Re: very poor performance, prealloc command

Hi:

> Steven: Maybe an OS patch will help with malloc.

This is isn't 'malloc' [which allocates memory] but _prealloc_ which allocates DISK.

...JRF...
Laurent Menase
Honored Contributor

Re: very poor performance, prealloc command

Indeed Hein you are right, they ask a perf consultation to HP support or services, but not for support.

Dennis Handly
Acclaimed Contributor

Re: very poor performance, prealloc command

>Laurent: prealloc is better than dd on the fact it writes 8kb blocks from kernel, without needing to copy data to user level. It is a syscall.

Where do you get this strange idea? prealloc(2) isn't a syscall. As tusc shows, it calls write(2) and fsync(2).
Laurent Menase
Honored Contributor

Re: very poor performance, prealloc command

in fact my mistake comes from the fact it is defined as a syscall prealloc(2) --> 2 means syscalls
and prealloc vnode operation exist.



So I may have made a bad asumption that prealloc(1) was using prealloc(2) syscall.

but indeed libc prealloc is using write/fsync/fseek

Dennis Handly
Acclaimed Contributor

Re: very poor performance, prealloc command

>Laurent: 2 means syscalls

Yes, intro(2) seems to wave its hands. But prealloc(2) is a libc function.
Rajeev jain
Advisor

Re: very poor performance, prealloc command

Thank you all for the input. To move away from the difference between the command used between Sun and HP (prealloc and mkfile), I used cp command this time.

What I wanted to see were the results from your environment.

There is a case sitting with Support and Performance Engineering.

After running a simple cp command within the same file system, HP returns in 2min 6 seconds and Sun in 15 seconds.

There is no app OR database on the servers, these are brand new servers connected to a brand new AMS200 for testing. Both Sun and HP servers have 32GB memory and 4 CPUs.
The disks/disk group/volume and filesystem is configured exactly the same.
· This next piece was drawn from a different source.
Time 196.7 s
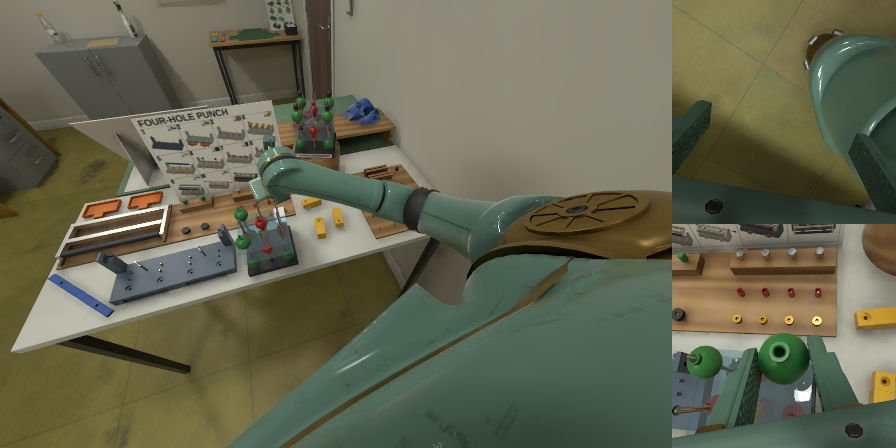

The command used is $timex cp test test1
Where test=1G file.
Rajeev jain
Advisor

Re: very poor performance, prealloc command

I ran prealloc and mkfile on local root mirrored disks. HP and Sun both takes between 10-12 seconds.

cp takes about 14 seconds on each system.
Hein van den Heuvel
Honored Contributor

Re: very poor performance, prealloc command

Maybe the test on sun had the input still cached, and hp not yet cached? The test file is _likely_ to have been cached as part of its creation, but you never know...

Anyway, your new test now measures the time it takes to read a file, as well as write (a copy), as well as measuring the ability of the system to cache that input file and retain it. The test has no control over where the cache stops and the IO starts and without any indication how much time is spend in the reading versus the writting.

Seems to me you took a step further away from reality and relevance. Unless of course the purpose of the system is to copy 1 gb files around. In that case you have constructed a perfect test, and would need to move on to the next phase: understanding what is wrong and fix it.

Did you check the file system cache min/max?
If you re-read my earlier reply it proved to potentially cause a 10x speed difference.

Due to past experiences, which are no longer valid and never were very valid, a good few HP-UX administrator like to severely cripple their systems by setting those too low. They'd pick values in the 2% - 5% of memory range, notably for systems which are expected to run Oracle.

Admittedly, that should still be enough to suck in a 1 GB file when 32 GB memory is present. But NOT when you also have to read in the input file. Check it (kctune)

Suggestions.

* Measure the reading part ... and load in memory.

- umount /test # flush cache
- mount /test
- time cp /test/file /dev/null # initial read
- time cp /test/file /dev/null # from cache?!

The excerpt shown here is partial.